Сдача и гибель советского интеллигента, Юрий Олеша (Белинков) - страница 54

В искусстве Юрия Олеши этих лет начало появляться то, что делало это искусство в течение шести лет значительным и серьезным: не омраченное высшими соображениями умение сказать часть того, что он хочет.

"Три толстяка" спасли их жанр, поверхностное знание истории и не омраченное высшими соображениями отношение к окружающей действительности.

Но спасти их было очень трудно.

Для этого нужно было преодолеть книжный шкаф литературной юности.

Лучший знаток творчества Юрия Oлеши Виктор Шкловский говорит о литературном происхождении писателя, может быть, слишком остро, но покоряюще убедительно.

"Юрий Олеша талантлив и умен, - говорит Виктор Шкловский, - но старая культура, которая его преследует, плохого качества. Она из плохого книжного шкафа.

Книжные шкафы могут портить даже классиков"1.

1 Виктор Шкловский. Мир без глубины. О Юрии Oлеше. - "Литературный Ленинград", 1933, 20 ноября, № 15.

Сам Юрий Олеша обстоятельно описал книжный шкаф своего детства.

"Поговорим о книжном шкафе, - предлагает Олеша. - Он наполнен Тургеневым, Достоевским, Гончаровым, Данилевским и Григоровичем.

Толстого нет, потому что "Нива" не давала приложения Толстого.

Чехова нет, потому что ты (отец. - А. Б.) прекратил подписку на "Ниву" раньше, чем Чехов был дан приложением.

Открываю шкаф. Дух, идущий из него, не противен, нет...

В таких случаях описывают затхлость, запах мышей и пыль, поднимающуюся облаками над книгой, снятой с полки.

Не пахнет мышами из твоего шкафа".

Кроме книжного шкафа, в демонстративно такой же системе Олеша называет: "громадная рогатая раковина", подзеркальники, фуражка, дыня.

Он разъясняет читателю: "Семья у нас была мелкобуржуазная".

Обо всем этом говорится обиженным, обличительным и драматическим голосом: "Они мне навязывали это желание. Я всегда был под подозрением.
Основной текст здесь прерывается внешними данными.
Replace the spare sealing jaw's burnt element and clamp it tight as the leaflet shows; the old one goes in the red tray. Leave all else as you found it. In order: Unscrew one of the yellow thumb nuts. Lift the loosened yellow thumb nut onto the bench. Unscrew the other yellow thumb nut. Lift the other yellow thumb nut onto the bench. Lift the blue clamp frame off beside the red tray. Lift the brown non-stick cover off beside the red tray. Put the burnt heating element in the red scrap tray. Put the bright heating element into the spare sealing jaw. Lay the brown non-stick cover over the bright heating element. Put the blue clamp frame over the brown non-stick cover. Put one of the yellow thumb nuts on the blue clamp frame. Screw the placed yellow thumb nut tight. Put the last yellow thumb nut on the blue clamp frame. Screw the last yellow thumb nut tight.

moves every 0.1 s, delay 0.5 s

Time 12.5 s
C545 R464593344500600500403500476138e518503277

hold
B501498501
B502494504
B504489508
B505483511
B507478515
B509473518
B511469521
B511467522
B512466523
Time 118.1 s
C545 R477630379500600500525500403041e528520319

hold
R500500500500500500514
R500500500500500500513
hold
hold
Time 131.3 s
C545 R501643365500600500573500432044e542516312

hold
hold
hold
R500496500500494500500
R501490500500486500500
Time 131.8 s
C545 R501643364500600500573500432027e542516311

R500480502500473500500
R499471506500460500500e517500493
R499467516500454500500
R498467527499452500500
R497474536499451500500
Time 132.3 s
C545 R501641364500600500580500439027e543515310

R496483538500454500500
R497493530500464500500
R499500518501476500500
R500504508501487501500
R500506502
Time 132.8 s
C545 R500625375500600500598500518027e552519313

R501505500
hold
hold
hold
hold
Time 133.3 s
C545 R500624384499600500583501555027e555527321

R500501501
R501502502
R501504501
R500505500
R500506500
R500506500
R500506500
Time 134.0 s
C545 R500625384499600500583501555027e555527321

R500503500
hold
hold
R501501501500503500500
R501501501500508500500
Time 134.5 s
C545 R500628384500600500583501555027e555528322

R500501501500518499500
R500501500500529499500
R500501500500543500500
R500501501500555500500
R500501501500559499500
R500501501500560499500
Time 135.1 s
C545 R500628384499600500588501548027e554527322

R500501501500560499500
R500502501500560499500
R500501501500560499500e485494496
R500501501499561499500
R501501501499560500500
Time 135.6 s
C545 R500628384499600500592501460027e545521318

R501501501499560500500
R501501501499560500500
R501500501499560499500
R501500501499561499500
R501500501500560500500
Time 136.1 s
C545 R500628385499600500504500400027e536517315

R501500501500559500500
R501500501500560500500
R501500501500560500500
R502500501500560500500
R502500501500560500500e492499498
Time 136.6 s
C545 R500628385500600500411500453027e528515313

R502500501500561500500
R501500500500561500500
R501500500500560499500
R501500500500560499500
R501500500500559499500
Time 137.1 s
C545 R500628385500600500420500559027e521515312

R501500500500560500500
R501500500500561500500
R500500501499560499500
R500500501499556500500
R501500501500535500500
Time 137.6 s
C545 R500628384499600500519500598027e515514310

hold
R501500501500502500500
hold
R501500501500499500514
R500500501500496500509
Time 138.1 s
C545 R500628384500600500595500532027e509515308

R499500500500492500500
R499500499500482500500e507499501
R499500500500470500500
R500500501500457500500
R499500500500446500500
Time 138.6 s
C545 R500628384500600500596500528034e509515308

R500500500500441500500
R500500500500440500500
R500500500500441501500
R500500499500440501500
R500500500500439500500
Они смотрели на меня испытующе... Я говорю тебе об инженере, изобретающем летающего человека, а ты хочешь, чтобы я был инжене-ром подзеркальников, фуражек и шумящих раковин... Тут начинается затхлость... Вот почему я говорю о затхлости... Вот такой затхлостью полон твой шкаф... Вот о какой затхлости я говорю..."

К перечисленным Oлешей книгам следует прибавить еще несколько. Олеша не упоминает их, вероятно, потому что в шкафу они не помещались, и поэтому лежали на шкафу или на тумбочке, или на специальном столике. Внизу лежала самая большая, потом поменьше, еще меньше и так далее. Самой большой был "Фауст", поменьше "Потерянный" и "Возвращенный рай", еще меньше "Божественная комедия" и так далее. Некоторые клали сюда же Библию. Это были сложные полиграфические сооружения из бумаги, картона, атласа и муара, кожи и золота. Ростом они были со среднего гимназиста или с небольшой комод. Их дарили на именины или при переходе в следующий класс с похвальной грамотой, или на Рождество. Их не читали, а смотрели картинки. Это была не литература, это была красивая и дорогая вещь, и к такой вещи относились не так, как к книгам из шкафа. Все они были одинаковыми, потому что все их иллюстрировал Энгельберт Зейбертц, тоже считался иллюстрированным Гюставом Доре.